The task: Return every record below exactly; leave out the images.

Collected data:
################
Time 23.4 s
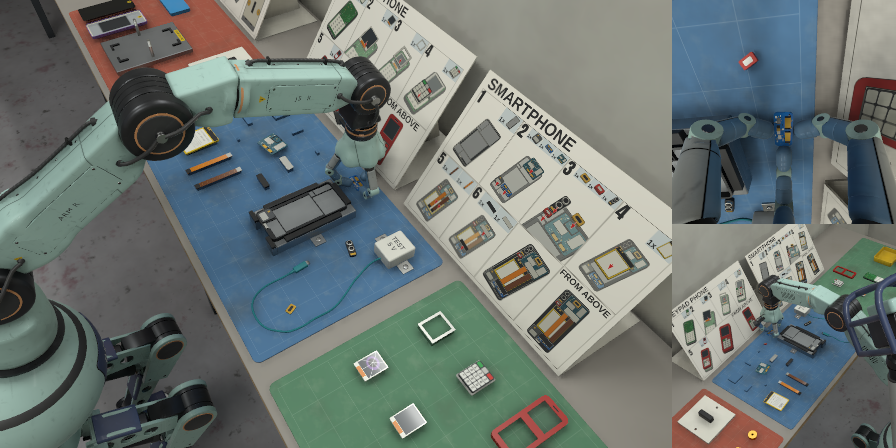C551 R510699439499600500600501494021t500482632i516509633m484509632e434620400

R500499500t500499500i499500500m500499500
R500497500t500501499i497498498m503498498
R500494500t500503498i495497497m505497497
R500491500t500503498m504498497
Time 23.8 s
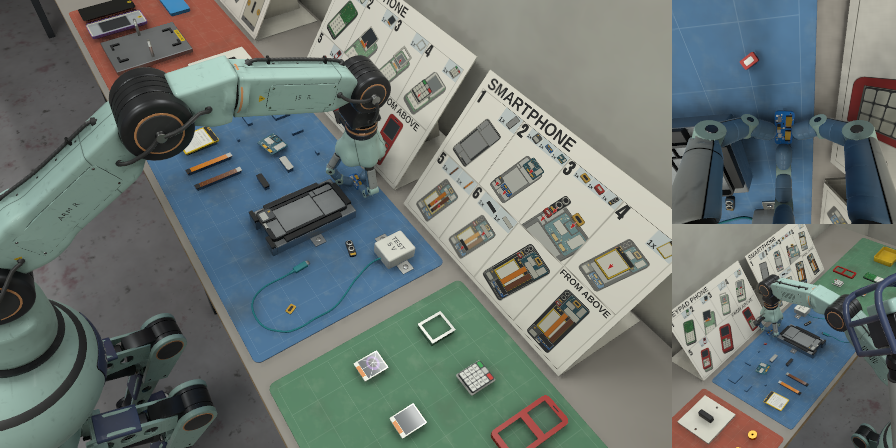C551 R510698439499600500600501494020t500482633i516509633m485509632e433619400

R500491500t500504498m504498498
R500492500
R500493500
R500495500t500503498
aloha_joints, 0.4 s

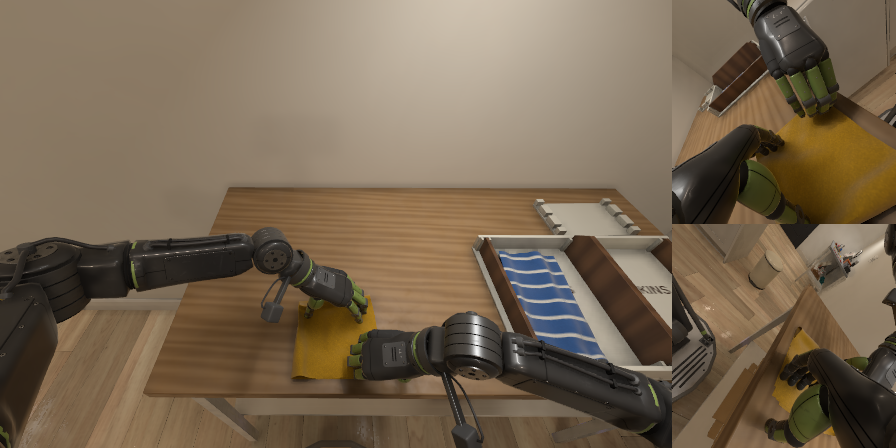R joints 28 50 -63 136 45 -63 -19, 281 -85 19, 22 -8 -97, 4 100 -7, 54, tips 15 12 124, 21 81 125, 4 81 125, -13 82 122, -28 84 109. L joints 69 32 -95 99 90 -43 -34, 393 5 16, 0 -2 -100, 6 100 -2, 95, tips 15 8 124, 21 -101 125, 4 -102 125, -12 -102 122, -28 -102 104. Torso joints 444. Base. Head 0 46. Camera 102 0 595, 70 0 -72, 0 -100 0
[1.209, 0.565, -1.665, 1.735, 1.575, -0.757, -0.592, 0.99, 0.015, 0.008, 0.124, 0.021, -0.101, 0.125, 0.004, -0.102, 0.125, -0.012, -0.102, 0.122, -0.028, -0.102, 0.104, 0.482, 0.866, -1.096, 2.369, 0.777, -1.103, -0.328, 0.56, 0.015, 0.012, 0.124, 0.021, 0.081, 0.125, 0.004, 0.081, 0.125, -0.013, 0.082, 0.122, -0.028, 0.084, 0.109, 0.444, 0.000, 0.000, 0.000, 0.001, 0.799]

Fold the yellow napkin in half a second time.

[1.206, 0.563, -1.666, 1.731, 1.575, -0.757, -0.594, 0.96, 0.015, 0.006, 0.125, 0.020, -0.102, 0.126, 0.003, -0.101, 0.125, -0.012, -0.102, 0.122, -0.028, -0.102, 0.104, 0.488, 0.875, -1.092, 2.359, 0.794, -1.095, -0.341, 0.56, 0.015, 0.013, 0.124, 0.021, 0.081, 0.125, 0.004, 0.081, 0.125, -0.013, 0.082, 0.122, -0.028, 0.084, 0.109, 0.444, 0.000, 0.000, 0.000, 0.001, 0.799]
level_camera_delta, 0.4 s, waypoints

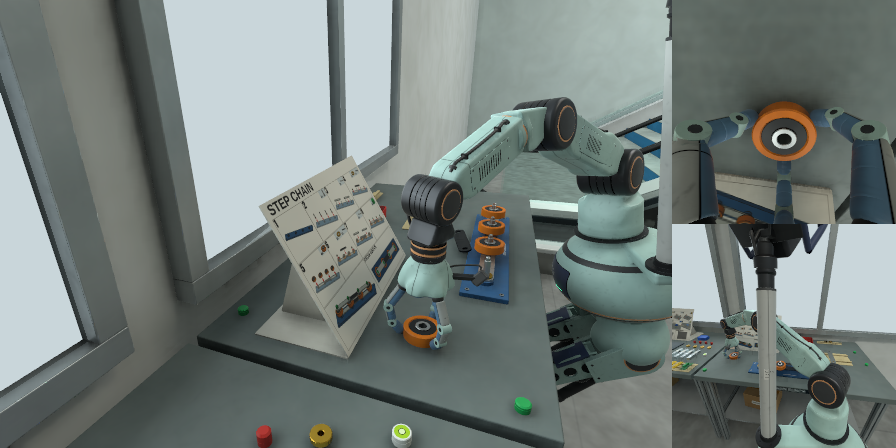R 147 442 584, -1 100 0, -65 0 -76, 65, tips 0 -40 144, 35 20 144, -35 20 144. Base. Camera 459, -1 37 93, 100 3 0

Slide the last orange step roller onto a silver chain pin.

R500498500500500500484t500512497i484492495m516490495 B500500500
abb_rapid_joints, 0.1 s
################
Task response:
Time 23.4 s
C551 R510699439499600500600501494021t500482632i516509633m484509632e434620400

R500499500t500499500i499500500m500499500
R500497500t500501499i497498498m503498498
R500494500t500503498i495497497m505497497
R500491500t500503498m504498497
Time 23.8 s
C551 R510698439499600500600501494020t500482633i516509633m485509632e433619400

R500491500t500504498m504498498
R500492500
R500493500
R500495500t500503498
aloha_joints, 0.4 s

R joints 28 50 -63 136 45 -63 -19, 281 -85 19, 22 -8 -97, 4 100 -7, 54, tips 15 12 124, 21 81 125, 4 81 125, -13 82 122, -28 84 109. L joints 69 32 -95 99 90 -43 -34, 393 5 16, 0 -2 -100, 6 100 -2, 95, tips 15 8 124, 21 -101 125, 4 -102 125, -12 -102 122, -28 -102 104. Torso joints 444. Base. Head 0 46. Camera 102 0 595, 70 0 -72, 0 -100 0
[1.209, 0.565, -1.665, 1.735, 1.575, -0.757, -0.592, 0.99, 0.015, 0.008, 0.124, 0.021, -0.101, 0.125, 0.004, -0.102, 0.125, -0.012, -0.102, 0.122, -0.028, -0.102, 0.104, 0.482, 0.866, -1.096, 2.369, 0.777, -1.103, -0.328, 0.56, 0.015, 0.012, 0.124, 0.021, 0.081, 0.125, 0.004, 0.081, 0.125, -0.013, 0.082, 0.122, -0.028, 0.084, 0.109, 0.444, 0.000, 0.000, 0.000, 0.001, 0.799]

Fold the yellow napkin in half a second time.

[1.206, 0.563, -1.666, 1.731, 1.575, -0.757, -0.594, 0.96, 0.015, 0.006, 0.125, 0.020, -0.102, 0.126, 0.003, -0.101, 0.125, -0.012, -0.102, 0.122, -0.028, -0.102, 0.104, 0.488, 0.875, -1.092, 2.359, 0.794, -1.095, -0.341, 0.56, 0.015, 0.013, 0.124, 0.021, 0.081, 0.125, 0.004, 0.081, 0.125, -0.013, 0.082, 0.122, -0.028, 0.084, 0.109, 0.444, 0.000, 0.000, 0.000, 0.001, 0.799]
level_camera_delta, 0.4 s, waypoints

R 147 442 584, -1 100 0, -65 0 -76, 65, tips 0 -40 144, 35 20 144, -35 20 144. Base. Camera 459, -1 37 93, 100 3 0

Slide the last orange step roller onto a silver chain pin.

R500498500500500500484t500512497i484492495m516490495 B500500500
abb_rapid_joints, 0.1 s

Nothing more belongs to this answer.